At which point is a simple markov chain same/better?

yobbo · 2025-08-14T20:03:48 1755201828

I can't find references to HMM-based large language models. Small HMM language models generate gibberish very similar to this.

A HMM consists of a state space, a state transition matrix, and an output probability matrix. A token space of 50k and a state space of something like 60k would have seemed impossible 10-20 years. It has only recently become viable.

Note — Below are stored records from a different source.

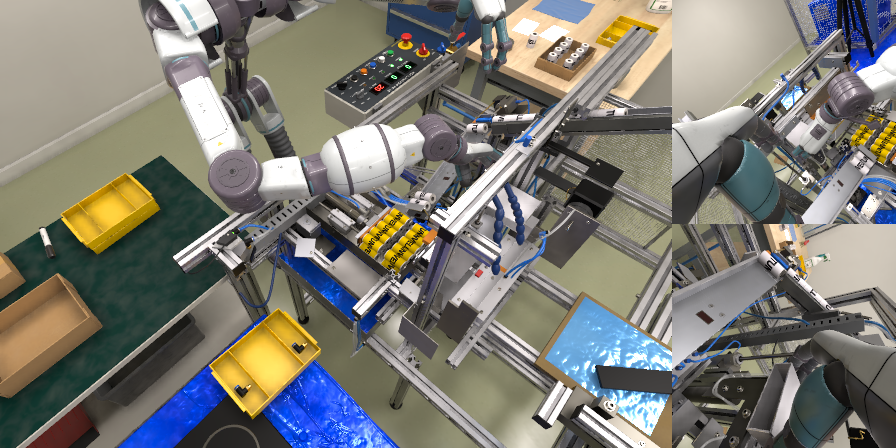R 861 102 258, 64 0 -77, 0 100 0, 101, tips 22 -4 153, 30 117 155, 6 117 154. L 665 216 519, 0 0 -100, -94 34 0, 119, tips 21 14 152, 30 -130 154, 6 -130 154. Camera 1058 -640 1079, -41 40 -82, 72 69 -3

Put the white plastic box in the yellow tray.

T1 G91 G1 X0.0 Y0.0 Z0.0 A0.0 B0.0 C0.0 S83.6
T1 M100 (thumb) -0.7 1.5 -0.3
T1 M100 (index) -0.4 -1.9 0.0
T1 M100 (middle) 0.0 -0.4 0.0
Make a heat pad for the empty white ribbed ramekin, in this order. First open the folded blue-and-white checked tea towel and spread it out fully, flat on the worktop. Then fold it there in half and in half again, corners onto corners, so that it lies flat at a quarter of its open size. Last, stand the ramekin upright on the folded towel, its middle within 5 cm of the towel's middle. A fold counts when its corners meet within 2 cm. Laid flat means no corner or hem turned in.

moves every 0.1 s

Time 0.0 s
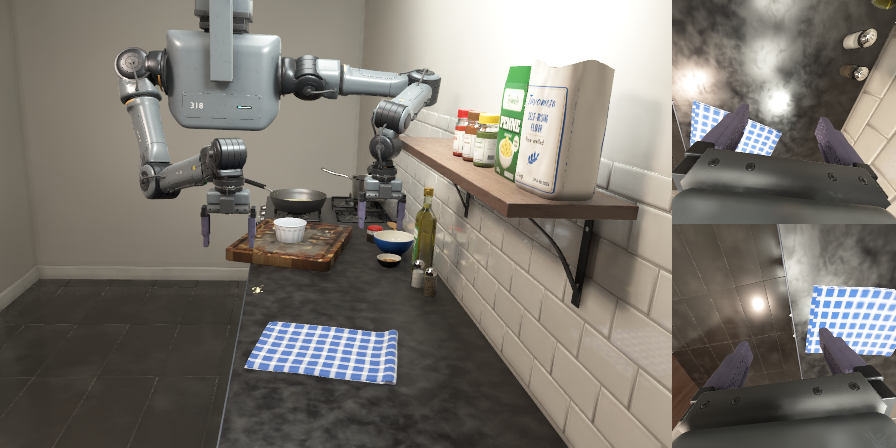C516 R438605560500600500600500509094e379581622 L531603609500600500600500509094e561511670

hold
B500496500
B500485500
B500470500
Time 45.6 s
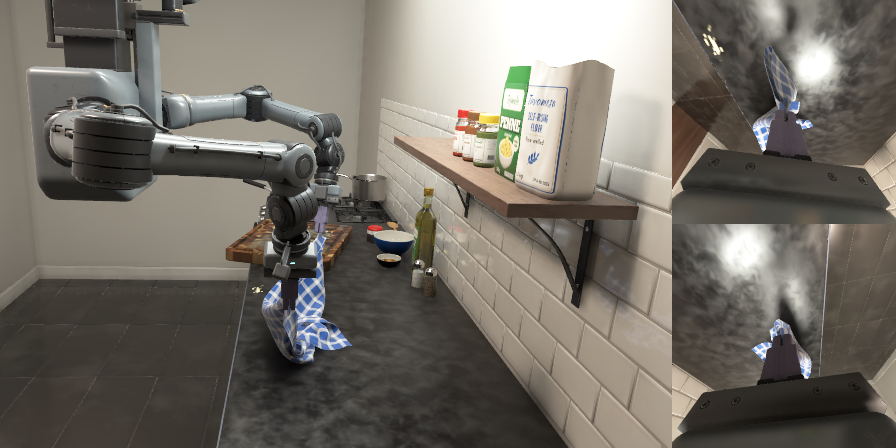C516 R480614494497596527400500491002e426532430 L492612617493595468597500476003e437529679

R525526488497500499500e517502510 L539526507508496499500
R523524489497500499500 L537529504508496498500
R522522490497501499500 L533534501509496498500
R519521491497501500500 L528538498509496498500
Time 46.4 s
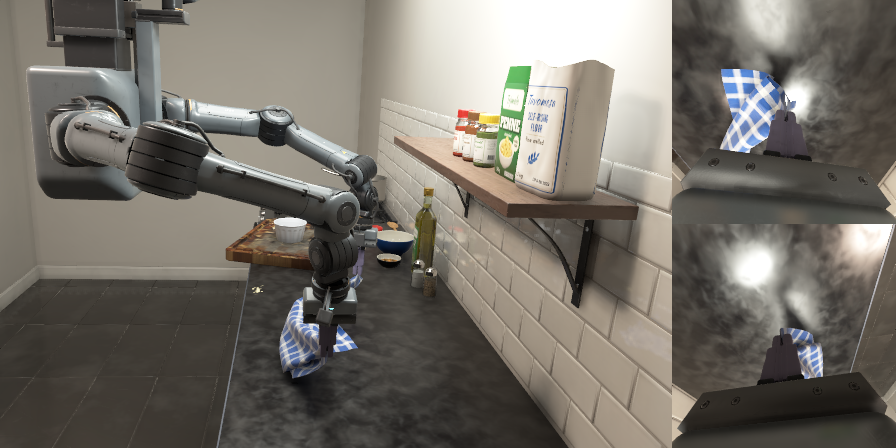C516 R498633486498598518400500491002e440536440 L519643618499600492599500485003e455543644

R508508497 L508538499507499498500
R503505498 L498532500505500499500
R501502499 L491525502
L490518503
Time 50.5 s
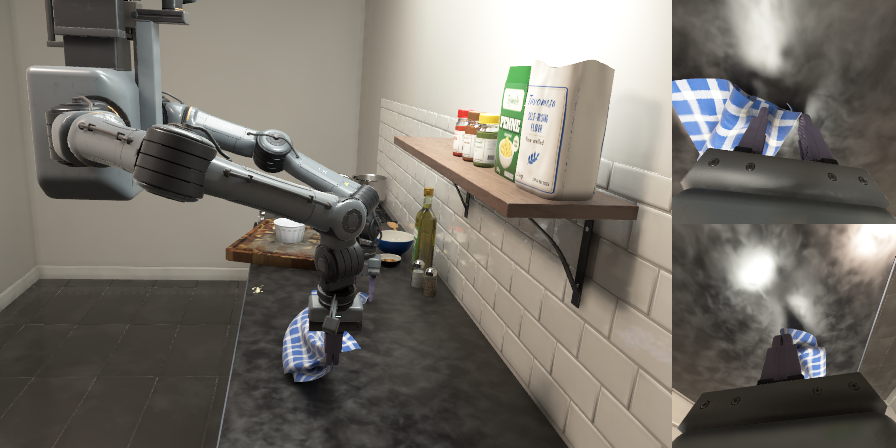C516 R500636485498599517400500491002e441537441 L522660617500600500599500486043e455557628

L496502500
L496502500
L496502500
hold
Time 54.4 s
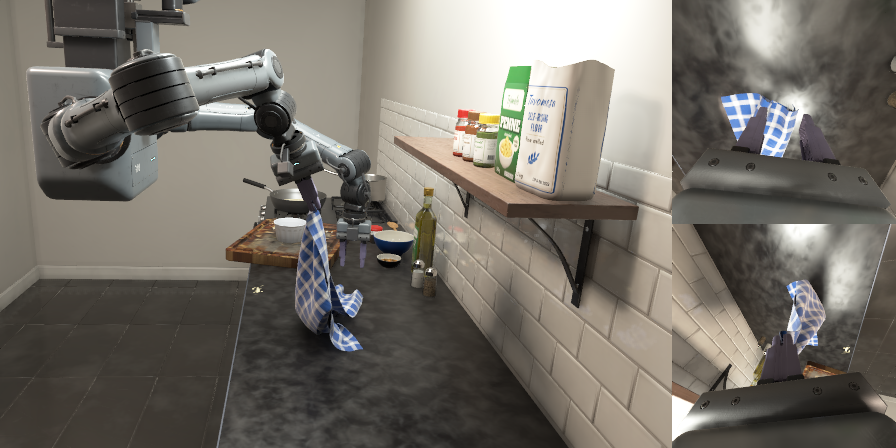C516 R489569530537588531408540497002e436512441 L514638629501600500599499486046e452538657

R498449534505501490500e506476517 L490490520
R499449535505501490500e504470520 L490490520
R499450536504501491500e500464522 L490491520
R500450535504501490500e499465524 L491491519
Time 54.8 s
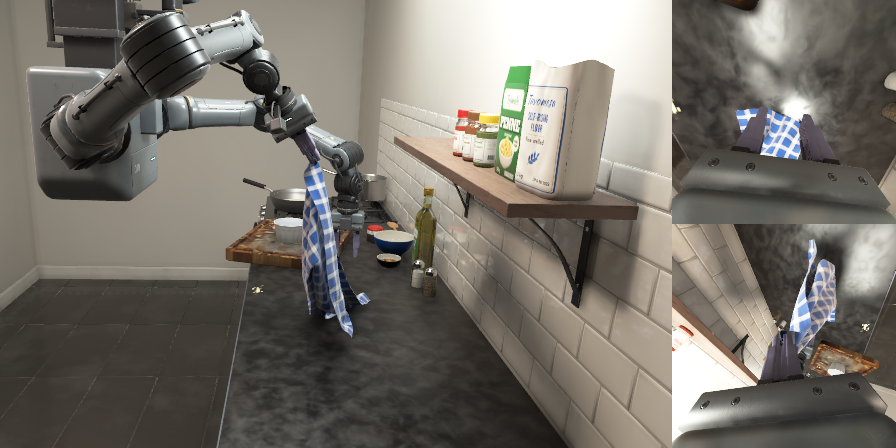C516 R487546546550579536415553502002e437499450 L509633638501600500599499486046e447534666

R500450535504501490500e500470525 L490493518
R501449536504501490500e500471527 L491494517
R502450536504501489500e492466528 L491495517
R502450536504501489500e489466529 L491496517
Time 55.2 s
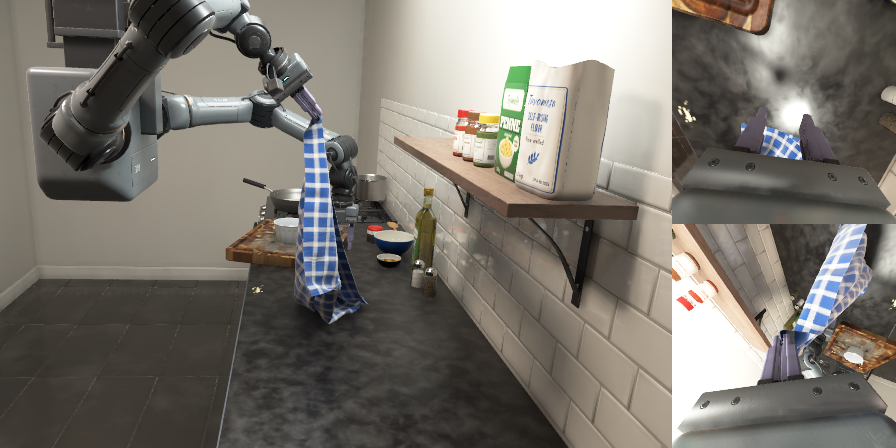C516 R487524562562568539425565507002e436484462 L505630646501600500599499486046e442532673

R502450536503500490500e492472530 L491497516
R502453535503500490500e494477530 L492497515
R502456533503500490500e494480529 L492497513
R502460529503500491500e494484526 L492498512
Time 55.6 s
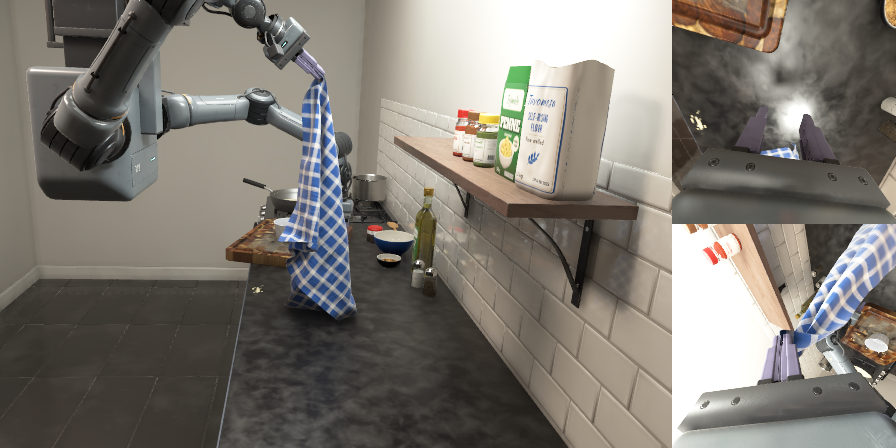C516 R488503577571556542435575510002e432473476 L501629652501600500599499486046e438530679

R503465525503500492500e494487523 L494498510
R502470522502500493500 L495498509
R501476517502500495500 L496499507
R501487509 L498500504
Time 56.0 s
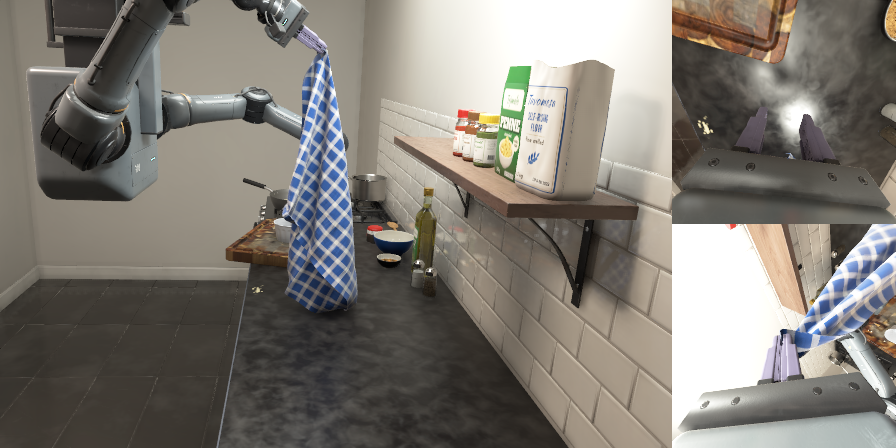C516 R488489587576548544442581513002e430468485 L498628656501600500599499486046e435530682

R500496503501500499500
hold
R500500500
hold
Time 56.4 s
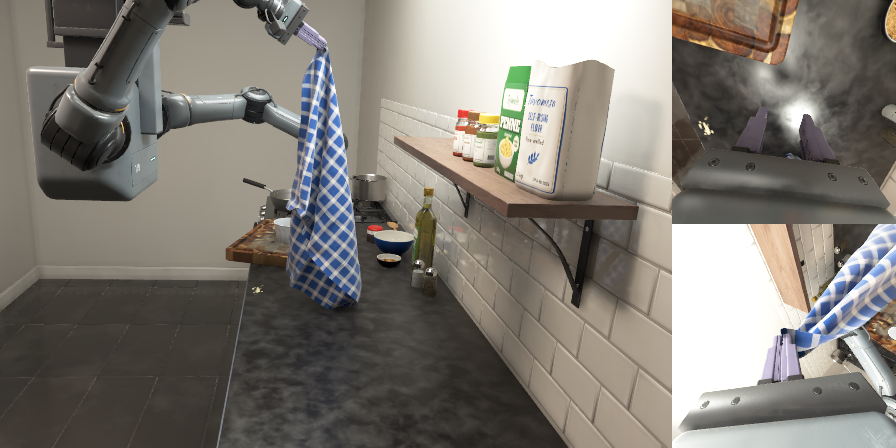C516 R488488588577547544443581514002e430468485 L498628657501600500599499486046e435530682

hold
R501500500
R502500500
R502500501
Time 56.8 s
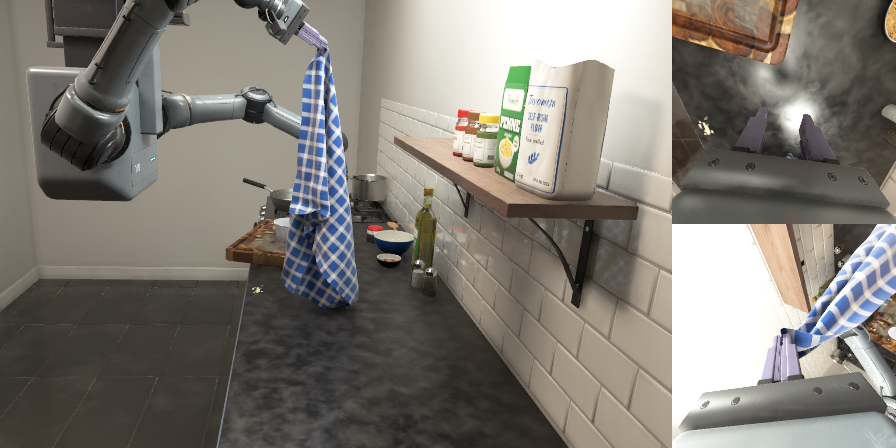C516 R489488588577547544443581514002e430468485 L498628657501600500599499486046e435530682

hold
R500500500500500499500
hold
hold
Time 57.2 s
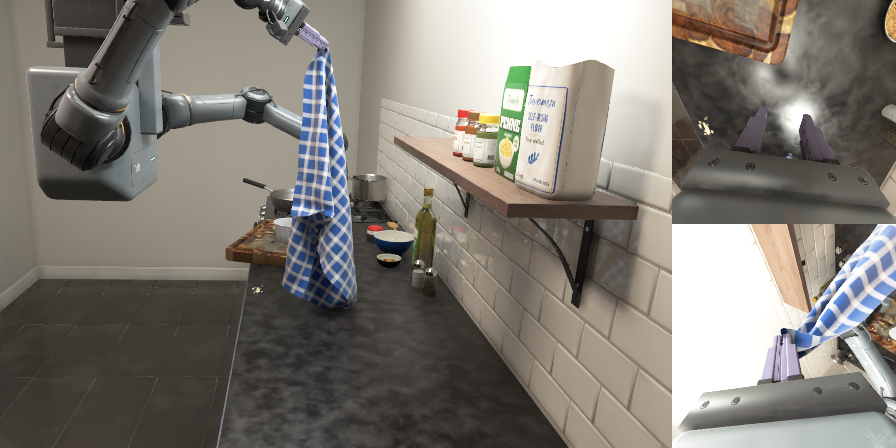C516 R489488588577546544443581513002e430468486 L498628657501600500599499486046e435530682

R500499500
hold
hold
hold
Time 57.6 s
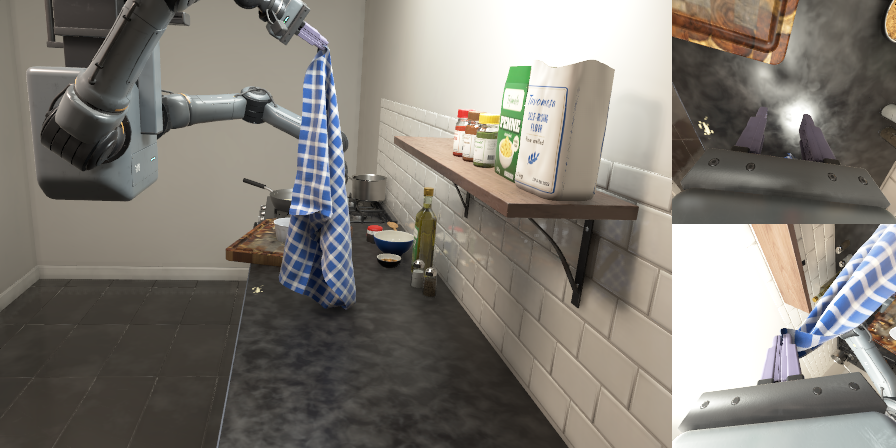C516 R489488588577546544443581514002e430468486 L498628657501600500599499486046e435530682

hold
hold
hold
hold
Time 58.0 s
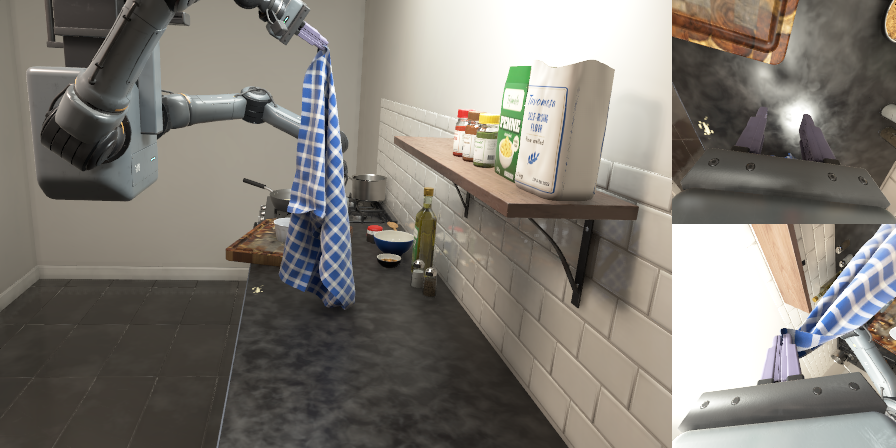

Training using Baum-Welch on a big enough text data set would be interesting. It should be much faster than back-propagation with a transformer-model.

visarga · 2025-08-14T13:31:59 1755178319

Output text is word salad every few words apart. You can't scale n-gram counting enough to make it work.

sadiq · 2025-08-14T13:48:07 1755179287

You might find https://arxiv.org/abs/2401.17377v3 interesting..

JPLeRouzic · 2025-08-14T16:18:37 1755188317

Only if you have access to corporate-level hardware:

"It took us 48 hours to build the suffix array for RedPajama on a single node with 128 CPUs and 1TiB RAM"

protomikron · 2025-08-14T21:53:12 1755208392

It's okayish. Considering 64G to 128G are available for (nerd) high-end consumers you're just off with a factor 5 (if we can squeeze out a little bit more performance).

Thas is pretty astonishing in my opinion.

JPLeRouzic · 2025-08-14T16:21:38 1755188498

Not exactly a few words in my experience, I would say every 100 words, if you sophisticate your Markov Chain (n-gram = 3 at minimum, using a good tokenizer, making it tailored to the training data, large training set (500Kbytes or +), intelligent fallback instead of random, etc.).

Nevermark · 2025-08-14T13:51:35 1755179495

It is the other way around.

Neural-type models have long passed the point where markov chains made any sense by many orders of magnitude.

Markov models fail by being too opinionated about the style of compute.

In contrast, a linear tensor + non-linear function has incredible flexibility to transform the topology of information. Given large enough tensors, two such layers, with recurrence, can learn any mapping, static or dynamical. No priors (other than massive compute) needed.

All other neural architectures then are simply sparser arrangements, that bring compute demands down. Where the sparseness is fit to the type of problem.

Sparseness can be deeper but narrower information flows (thus “deep” learning). Or in lower numbers of weights to weight application (I.e. shared weights, like convolutions).